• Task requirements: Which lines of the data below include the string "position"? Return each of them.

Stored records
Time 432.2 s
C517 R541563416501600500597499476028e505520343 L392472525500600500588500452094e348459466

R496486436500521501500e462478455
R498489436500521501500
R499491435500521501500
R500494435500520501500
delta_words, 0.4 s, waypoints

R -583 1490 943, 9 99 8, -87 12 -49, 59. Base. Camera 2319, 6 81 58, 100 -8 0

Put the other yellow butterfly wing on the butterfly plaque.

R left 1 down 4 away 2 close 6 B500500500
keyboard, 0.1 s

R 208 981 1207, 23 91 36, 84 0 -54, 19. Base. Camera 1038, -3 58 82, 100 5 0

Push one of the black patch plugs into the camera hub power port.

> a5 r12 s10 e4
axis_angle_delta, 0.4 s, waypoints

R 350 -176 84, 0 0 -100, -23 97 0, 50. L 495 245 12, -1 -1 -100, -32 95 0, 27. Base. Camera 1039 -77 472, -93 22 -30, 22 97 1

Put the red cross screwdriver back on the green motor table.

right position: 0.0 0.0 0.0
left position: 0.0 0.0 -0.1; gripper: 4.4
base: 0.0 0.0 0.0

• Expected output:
right position: 0.0 0.0 0.0
left position: 0.0 0.0 -0.1; gripper: 4.4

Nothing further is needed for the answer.